We had a a walk around the market and while Lee and Meeta were chatting to a guy about Longyis, I sat on a low stool next to his wife and watched her cutting the legs off dead cicadas, presumably in preparation of selling them for people to eat; she didn't chop the heads off so I guess that gets eaten? As usual, as we walked around, locals smiled at us and the kids said hello and we felt very welcome.

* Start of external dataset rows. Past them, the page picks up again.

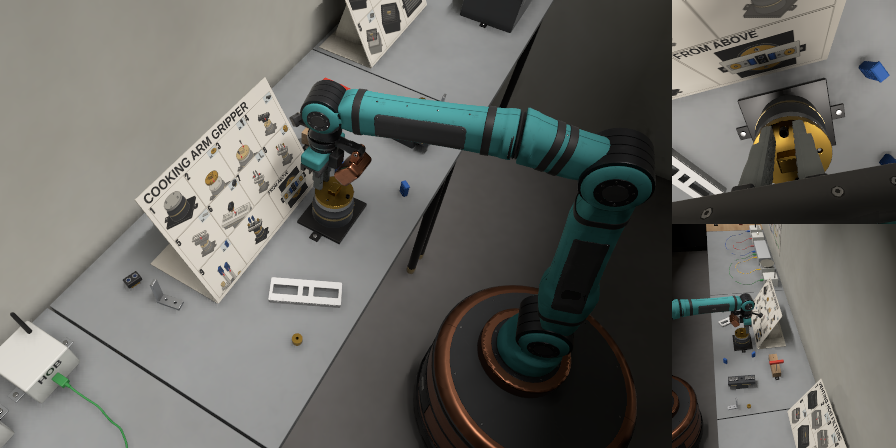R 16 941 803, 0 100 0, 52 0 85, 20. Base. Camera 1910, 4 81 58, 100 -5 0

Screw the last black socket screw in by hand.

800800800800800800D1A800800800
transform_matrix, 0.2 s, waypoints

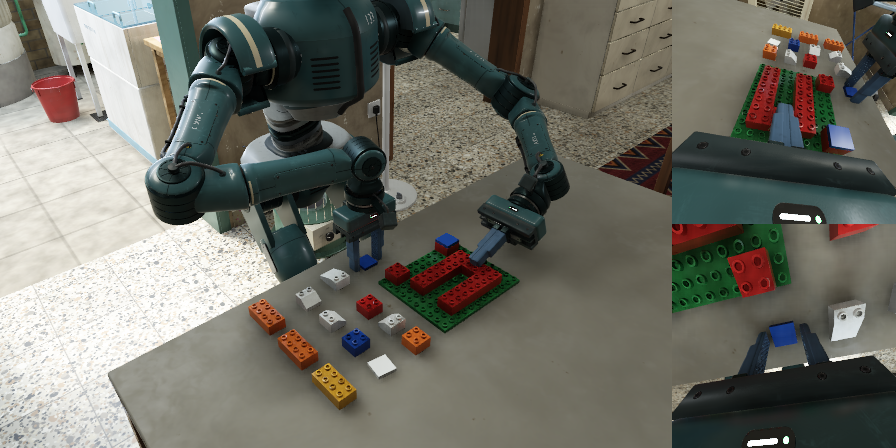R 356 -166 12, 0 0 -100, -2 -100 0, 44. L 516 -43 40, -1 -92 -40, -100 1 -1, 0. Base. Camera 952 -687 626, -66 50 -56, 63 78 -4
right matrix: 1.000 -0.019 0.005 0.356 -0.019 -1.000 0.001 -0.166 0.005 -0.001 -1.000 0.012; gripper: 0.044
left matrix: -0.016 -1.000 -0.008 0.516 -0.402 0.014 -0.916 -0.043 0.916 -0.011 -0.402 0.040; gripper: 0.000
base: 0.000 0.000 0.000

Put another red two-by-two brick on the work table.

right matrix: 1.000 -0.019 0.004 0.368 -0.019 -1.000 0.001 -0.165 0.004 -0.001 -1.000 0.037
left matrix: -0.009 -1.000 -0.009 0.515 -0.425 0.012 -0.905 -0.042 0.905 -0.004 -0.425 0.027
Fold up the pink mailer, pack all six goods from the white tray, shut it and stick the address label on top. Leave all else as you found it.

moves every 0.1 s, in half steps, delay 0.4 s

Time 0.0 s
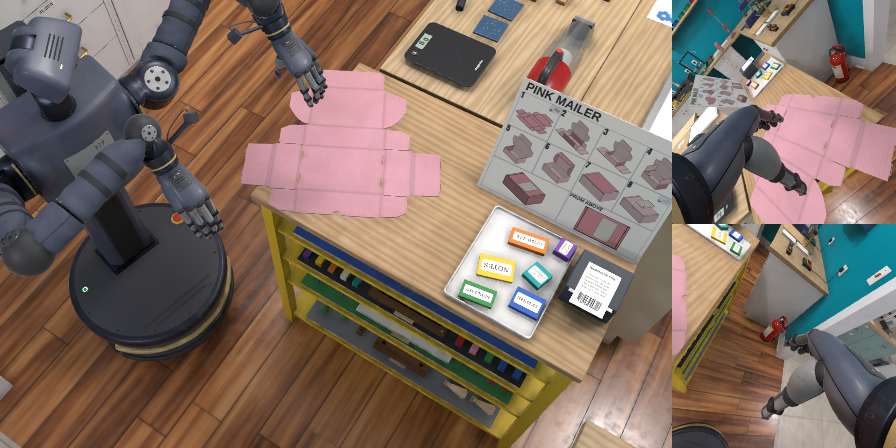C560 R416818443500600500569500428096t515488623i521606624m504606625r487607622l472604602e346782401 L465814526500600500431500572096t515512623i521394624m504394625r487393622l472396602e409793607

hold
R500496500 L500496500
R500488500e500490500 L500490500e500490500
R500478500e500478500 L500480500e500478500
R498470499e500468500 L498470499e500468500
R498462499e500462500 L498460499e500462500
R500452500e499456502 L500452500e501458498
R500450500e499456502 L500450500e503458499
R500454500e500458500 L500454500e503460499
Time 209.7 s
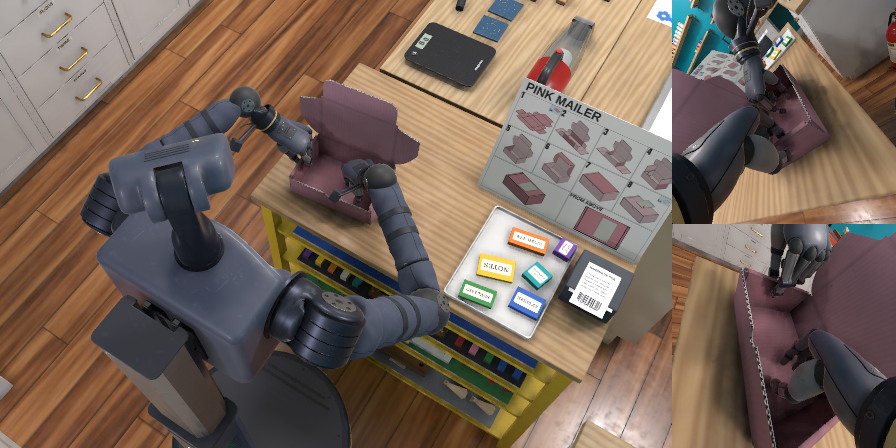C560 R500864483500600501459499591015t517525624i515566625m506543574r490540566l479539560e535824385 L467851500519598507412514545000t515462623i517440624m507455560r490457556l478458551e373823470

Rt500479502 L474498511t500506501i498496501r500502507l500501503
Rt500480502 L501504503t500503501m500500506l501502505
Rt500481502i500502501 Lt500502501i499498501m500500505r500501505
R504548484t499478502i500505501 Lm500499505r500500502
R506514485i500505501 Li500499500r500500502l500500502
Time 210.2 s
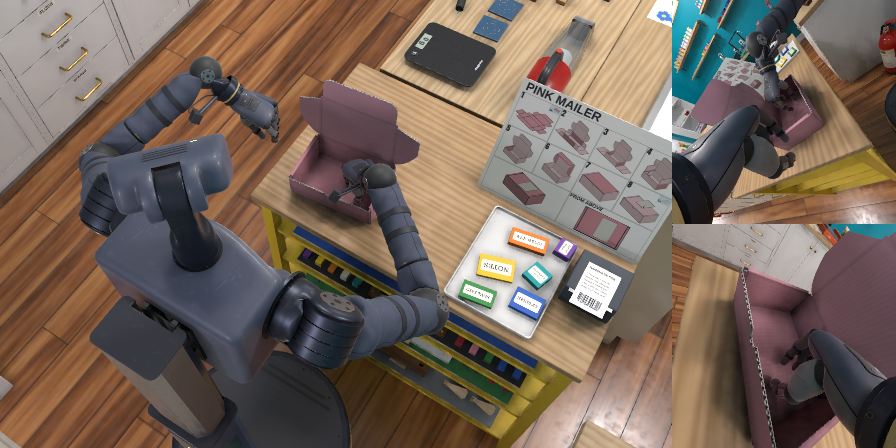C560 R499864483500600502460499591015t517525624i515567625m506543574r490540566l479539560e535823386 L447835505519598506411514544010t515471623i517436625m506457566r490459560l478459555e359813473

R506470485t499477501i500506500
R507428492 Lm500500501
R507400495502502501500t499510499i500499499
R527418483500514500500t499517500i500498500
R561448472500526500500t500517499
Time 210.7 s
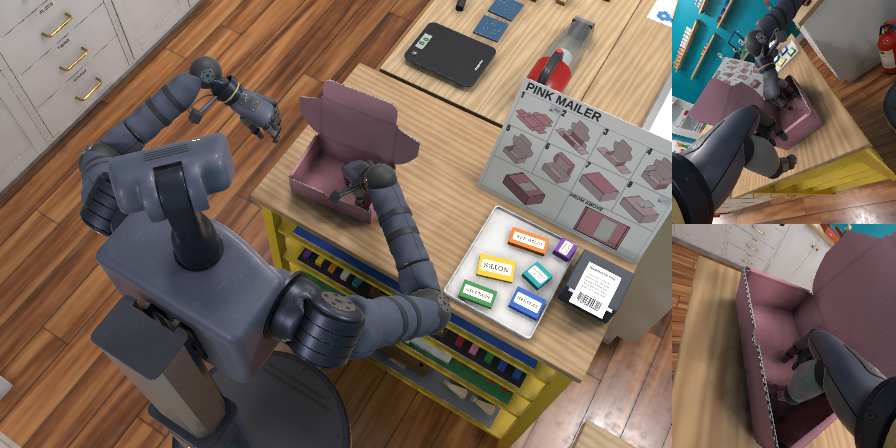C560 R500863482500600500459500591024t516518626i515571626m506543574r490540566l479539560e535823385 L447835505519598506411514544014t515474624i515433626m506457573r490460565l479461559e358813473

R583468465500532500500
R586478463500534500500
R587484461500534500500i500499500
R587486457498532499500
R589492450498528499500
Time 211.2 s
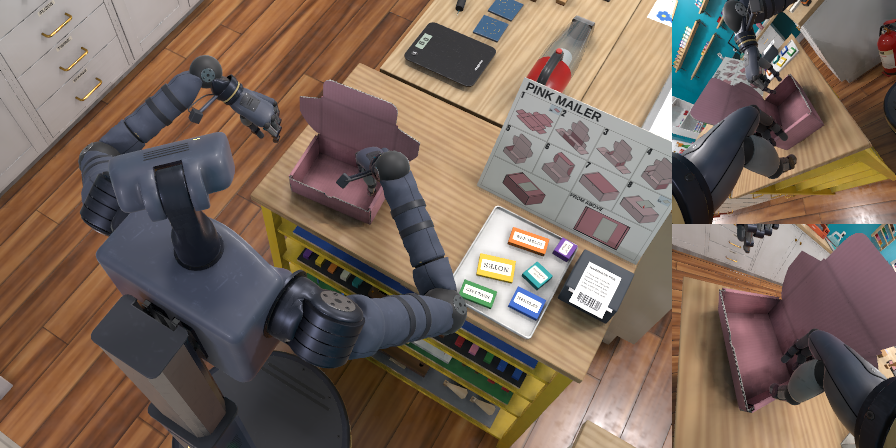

We decided to get the train back to Mandalay as the next ferry doesn't leave until Monday evening. So, at 2pm we got the bus to Naba train station, hoping to catch a train back to Mandalay but since trains are so often delayed we had no idea when we might be able to leave or how long it would take. But a Chinese-looking member of staff came up to us and said 'Can I help you with a ticket?', 'Yes please'. He was really helpful, he got us $6 tickets in ordinary class (no Upper Class tickets left, would have been much more expensive anyway) and the train came soon after and he ushered us to the correct coach and seats in the melee. The wooden benches were not too bad and the scenery in the late afternoon was nice. There were people in the aisles and people sleeping under the seats but it was all very pleasant and calm. We chatted and I listened to my tunes most of the way and got a bit of sleep sitting upright.

Sunday 30th October

We arrived back in Mandalay about 6:30am, in the daylight, and checked back into the ET hotel. Sleep!